CASO DE CONSULTÓRIO
Ubirajara Varela

A mulher entra afobada no consultório do médico.

- Bom dia. O que traz a senhora aqui?

- Doutor, estou com dores terríveis pelo corpo. Tá muito difícil de suportar!

- Sim. Prossiga.

- Parece que martelaram na minha cabeça. Minha mãe sempre reclamou de enxaqueca e eu fazia pouco caso. Agora eu entendo o que ela dizia.

- Dor de cabeça... E o que mais?

- Em torno dos meus olhos, doutor. Dói bastante. E tem também estas olheiras fundas que surgiram.

- Há quanto tempo?

- Desde que mudamos para o novo apartamento, faz umas duas semanas. Morávamos no décimo terceiro andar. Agora estamos no térreo. É bom. Bem ventilado... Mas cheio de mosquitos. Fica aquele zunido desconfortável durante toda a noite. E tem mais... O medo de ladrão.

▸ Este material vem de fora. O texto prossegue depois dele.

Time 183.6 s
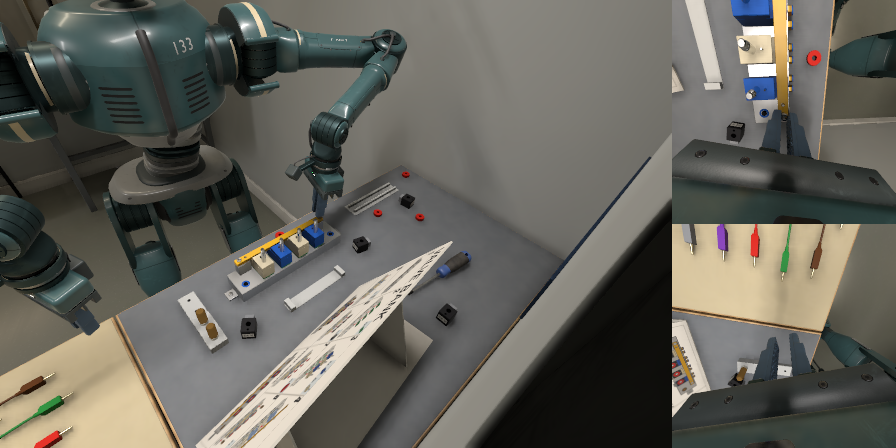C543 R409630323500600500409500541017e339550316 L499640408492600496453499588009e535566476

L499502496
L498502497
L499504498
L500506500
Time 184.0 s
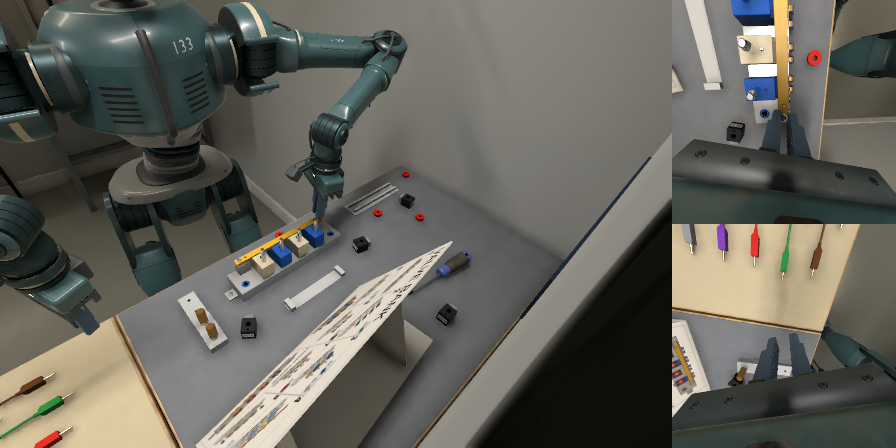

As janelas não têm grades. Fico meio insegura e não durmo direito.

- Sei. Continue, por favor.

- Estou com uma fraqueza tremenda também. Sem ânimo pra nada. Apática mesmo. Eu, que sou conhecida pelos meus colegas como a atividade em pessoa porque sou mãe de dois, dona de casa, trabalho fora e ainda arrumo tempo para a ginástica, ando vivendo de sono e preguiça. Até meu marido está reclamando da minha falta de pique para os compromissos conjugais.

- Hum...

- Às vezes, doutor, eu acordo no meio da noite por conta dos zumbidos dos mosquitos, já com a cabeça rodando... Sinto fortes náuseas, sabe?! Muitas vezes me provocam vômitos.

- Mais alguma coisa?

- Sim. Apareceram estas manchinhas vermelhas pelo corpo.

- Algo mais?

- Olha, doutor. Vou confessar uma coisa pro senhor. Sou uma pessoa cujo maior prazer da vida é comer. Posso me gabar de ser boa de garfo. Aprecio um bom prato. Aliás, todo dia eu rezo com fervor, pedindo perdão a Deus pelo pecado da gula (e a mim mesma pelos quilinhos extras). Mas acontece que eu ando sem apetite nenhum ultimamente. Que tristeza!... E por falar em fervor, também estou me achando um pouco febril.

- Certo. Pode se sentar ali na cama.

O médico, como bom profissional, examina minuciosamente a cliente.

- Mostre a língua, por favor!

- Aaaaah!...

- Hum... A cor não está boa. Deixe-me ver os olhos. Dilatação normal. Mas a cor também não está satisfatória. Vamos tirar a pressão.

A mulher estende o braço. O médico aproveita para medir a temperatura também.

- A pressão e a temperatura estão um pouco altas. Mas não precisa se alarmar.

- Eu não disse?!

- Pronto. Pode voltar para a cadeira.

- Obrigada.

- Olhe... O caso é simples de se resolver. Vamos por partes, então. Para as dores ao redor dos olhos, olheiras e náuseas, sugiro um pouco de descanso e repouso, coisa que a senhora conseguirá colocando grades nas janelas. Ainda para conseguir dormir melhor, use um bom repelente para os mosquitos, à base de citronela. É natural. Não prejudica a saúde. Umas boas noites de sono darão jeito também na falta de ânimo.

- Mas doutor...

- Para a inapetência, basta não se sentir tão culpada. Um pouco mais de moderação será suficiente.

- Mas do-u-tor...

- As manchinhas são uma micose. Esta pomada dará jeito. Para a dor de cabeça e a febre, sempre que voltarem, pode tomar uma aspirina, ou qualquer outro similar, à base de ácido acetil salicílico.

- Doutor... Eu julgava que estava com dengue! Os mosquitos... os sintomas... Esta fórmula é proibida nestes casos, não?

- Certo. Porém a senhora não está com dengue. O transmissor da doença tem hábitos diurnos e não faz zumbidos. A senhora está é com dengus excessivus. Vou prescrever uma licença de três dias para se recuperar. Chegue em casa. Relaxe. Converse com o seu marido. O remédio que a senhora está precisando é carinho e atenção. O estresse sobre a senhora está demais.